Oracle, un géant qui est déjà (presque) partout (...)
En 2023, Oracle a créé une base de données de recrues potentielles pour la future administration républicaine, dans le cadre du « Project 2025 » de la Heritage Foundation (lire notre article). La société est également membre de l’American Legislative Exchange Council, un puissant lobby conservateur qui propose des lois clés en main pour démanteler le droit du travail, s’opposer aux régulations environnementales, privatiser l’éducation, ou contre les droits des personne LGBT.
Blair et Netanyahu dans la galaxie Oracle (...)
D’anciens salariés de l’institut témoignent d’intrusions dans leur travail et de pressions pour promouvoir les produits d’Oracle dans les pays sur lesquels ils travaillaient. Présent dans 45 pays, le think tank de Tony Blair se positionne en faveur du développement massif de l’intelligence artificielle, fond de commerce de son méga-donateur.
La proposition américaine de confier la future gouvernance de Gaza à Tony Blair n’en paraît qu’encore plus inquiétante. Larry Ellison est en effet aussi un soutien indéfectible d’Israël, et un proche de longue date de Benjamin Netanyahu. Ellison aurait même offert en 2021 au premier ministre israélien un siège au conseil d’administration d’Oracle (...)
Après Paramount, TikTok et Warner Bros dans le viseur
Ces positionnements et ces alliances prennent encore plus de relief depuis que Larry Ellison a commencé à se construire un véritable empire dans les médias, la production de contenus et la diffusion.
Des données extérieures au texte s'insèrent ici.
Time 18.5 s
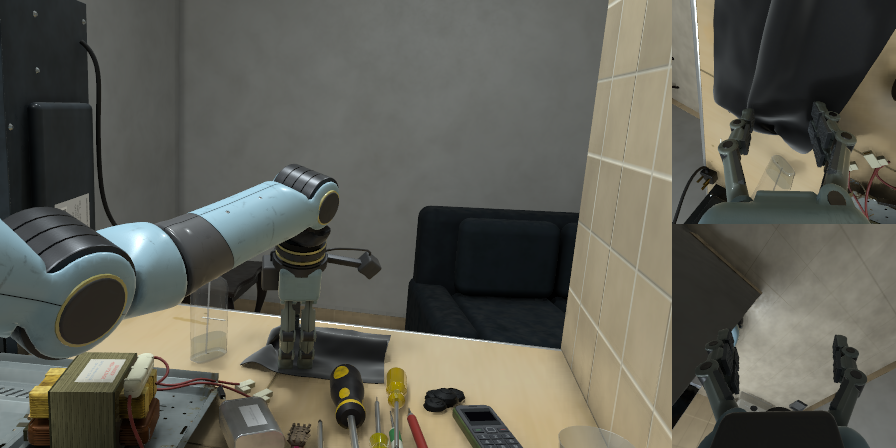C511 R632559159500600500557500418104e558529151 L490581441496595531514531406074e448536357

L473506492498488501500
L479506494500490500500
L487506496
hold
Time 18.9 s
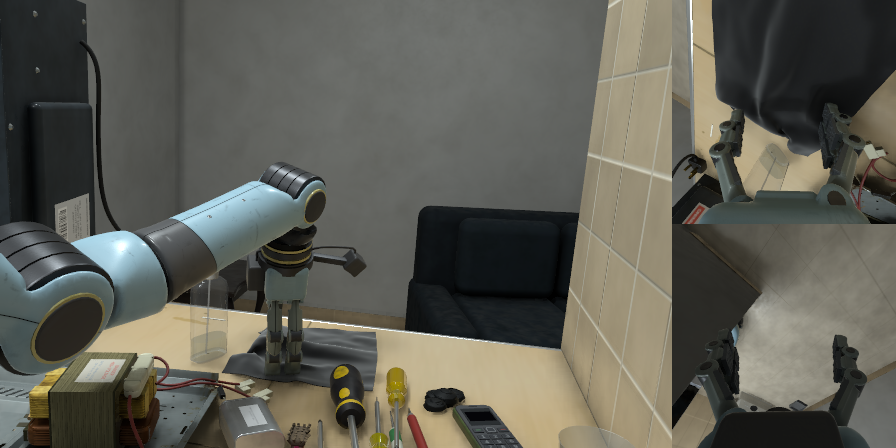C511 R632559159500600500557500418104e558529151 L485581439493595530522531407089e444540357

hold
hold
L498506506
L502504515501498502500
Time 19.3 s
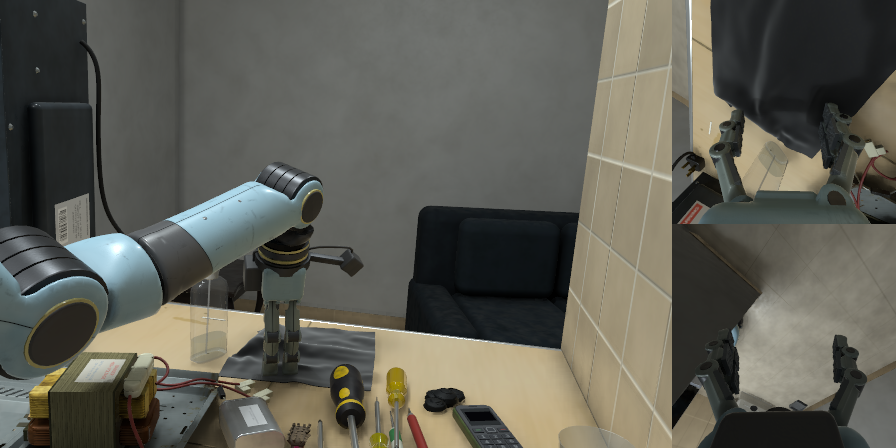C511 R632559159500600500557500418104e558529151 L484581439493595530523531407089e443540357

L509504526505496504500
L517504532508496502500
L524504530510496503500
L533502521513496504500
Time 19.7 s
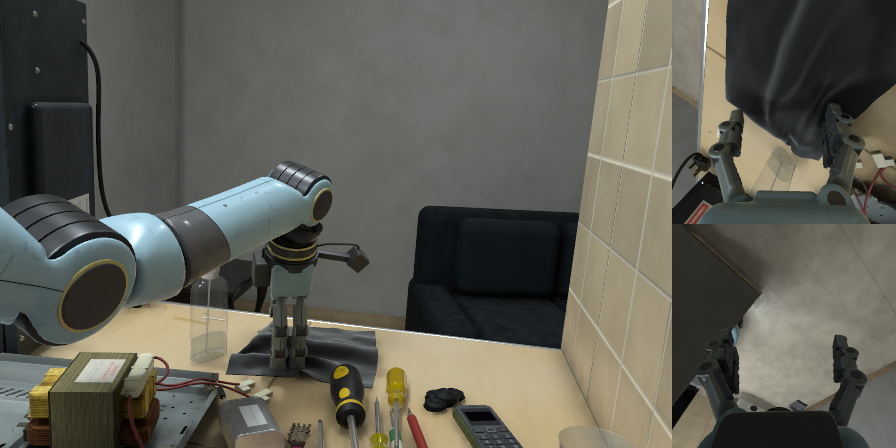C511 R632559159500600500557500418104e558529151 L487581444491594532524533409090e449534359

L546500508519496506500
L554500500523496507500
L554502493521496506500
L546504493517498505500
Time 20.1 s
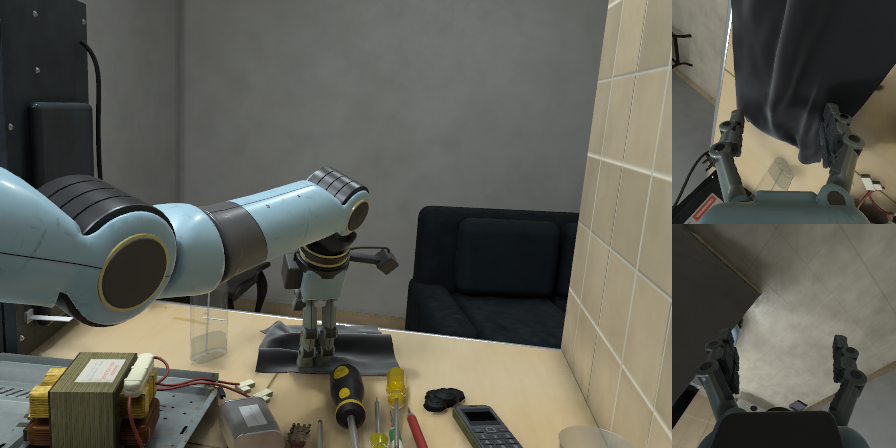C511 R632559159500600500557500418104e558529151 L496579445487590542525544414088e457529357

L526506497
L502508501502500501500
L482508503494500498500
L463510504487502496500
En plus de sa participation à TikTok US – encore en négociation –, il a aidé au rachat de Paramount par son fils, déjà propriétaire de la société de production Skydance. Les deux entreprises ont été fusionnées dans un conglomérat dirigé par David. Présent dans le cinéma, la télévision (MTV, CBS...), l’édition et les médias numériques, ce nouveau groupe pourrait devenir un outil au service de leur idéologie et diverses accointances politiques.
CBS était depuis longtemps dans le collimateur de Donald Trump. Avant sa fusion avec Skydance, Paramount avait déjà accepté de verser 16 millions d’euros au président pour régler un contentieux avec lui, Trump accusant la chaîne d’avoir favorisé Kamala Harris dans une émission. Le « Late Show » de Stephen Colbert, qui se moquait ouvertement du chef de l’État, a aussi été annulé par CBS. Après la fusion, la chaîne a nommé un nouveau médiateur en la personne de Kenneth Weinstein. (...)
Un mois après la fusion Skydance-Paramount, un article du Wall Street Journal suggérait que le groupe pourrait également racheter Warner Bros. Si cette fusion était confirmée, le nouveau groupe pourrait rapprocher les plateformes de streaming HBO et Paramount+ (environ 200 millions d’abonnés à eux deux), aurait la main sur deux des cinq studios majeurs de production cinématographique aux États-Unis et contrôlerait de nombreuses chaînes de télévision, dont CNN – elle aussi détestée par Donald Trump. Une concentration de pouvoir médiatique et culturelle qui n’augure rien de bon pour le débat public et la démocratie américaine.